Edit of code with processor agent:
let dumpToDatabase (tweets:tweet list)=
bulk insert of tweets in database
let agentProcessor =
Agent.Start(fun (inbox: MailboxProcessor<string list>) ->
async{
while true do
let! msg = inbox.Receive()
try
msg
|> List.map(decode)
|> dumpToDatabase
with
| _ as ex -> Console.WriteLine("Processor "+ex.ToString()))
}
)
let agentDump =
Agent.Start(fun (inbox: MailboxProcessor<string>) ->
let rec loop messageList count = async{
try
let! newMsg = inbox.Receive()
let newMsgList = newMsg::messageList
if count = 10 then
agentProcessor.Post( newMsgList )
return! loop [] 0
else
return! loop newMsgList (count+1)
with
| _ as ex -> Console.WriteLine("Dump "+ex.ToString())
}
loop [] 0)
let filter_url = "http://stream.twitter.com/1/statuses/filter.json"
let parameters = "track=RT&"
let stream_url = filter_url
let stream = twitterStream MyCredentials stream_url parameters
while true do
agentDump.Post(stream.ReadLine())
I think that the best way to describe agent is that it is is a running process that keeps some state and can communicate with other agents (or web pages or database). When writing agent-based application, you can often use multiple agents that send messages to each other.
I think that the idea to create an agent that reads tweets from the web and stores them in a database is a good choice (though you could also keep the tweets in memory as the state of the agent).

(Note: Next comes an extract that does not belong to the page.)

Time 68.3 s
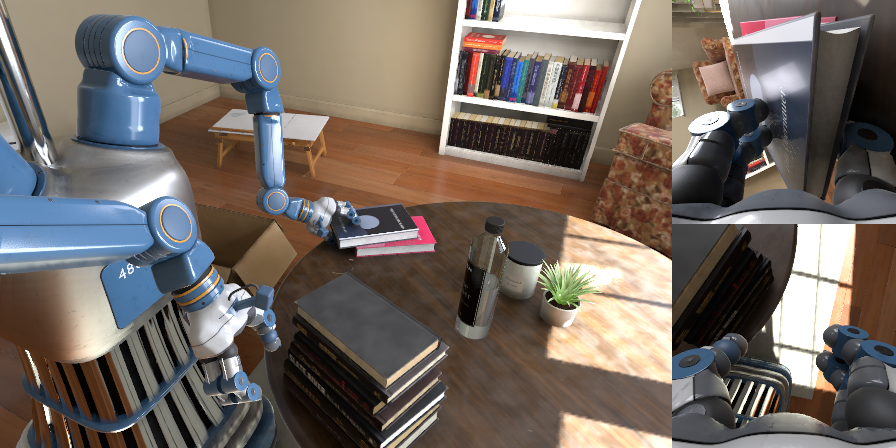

I wouldn't keep the database connection open all the time - MSSQL (and MySQL likely too) implements connection pooling, so it will not close the connection automatically when you release it. This means that it is safer and similarly efficient to reopen the connection each time you need to write data to the database.
Unless you expect to receive a large number of error messages, I would probably do the same for file stream as well (when writing, you can open it, so that new content is added to the end).
The way queue of F# agents work is that it processes messages one by one (in your example, you're waiting for a message using inbox.Receive(). When the queue contains multiple messages, you'll get them one by one (in a loop).
If you wanted to process multiple messages at once, you could write an agent that waits for, say, 10 messages and then sends them as a list to another agent (which would then perform bulk-processing).
You can also specify timeout parameter to the Receive method, so you could wait for at most 10 messages as long as they all arrive within one second - this way, you can quite elegantly implement bulk processing that doesn't hold messages for a long time.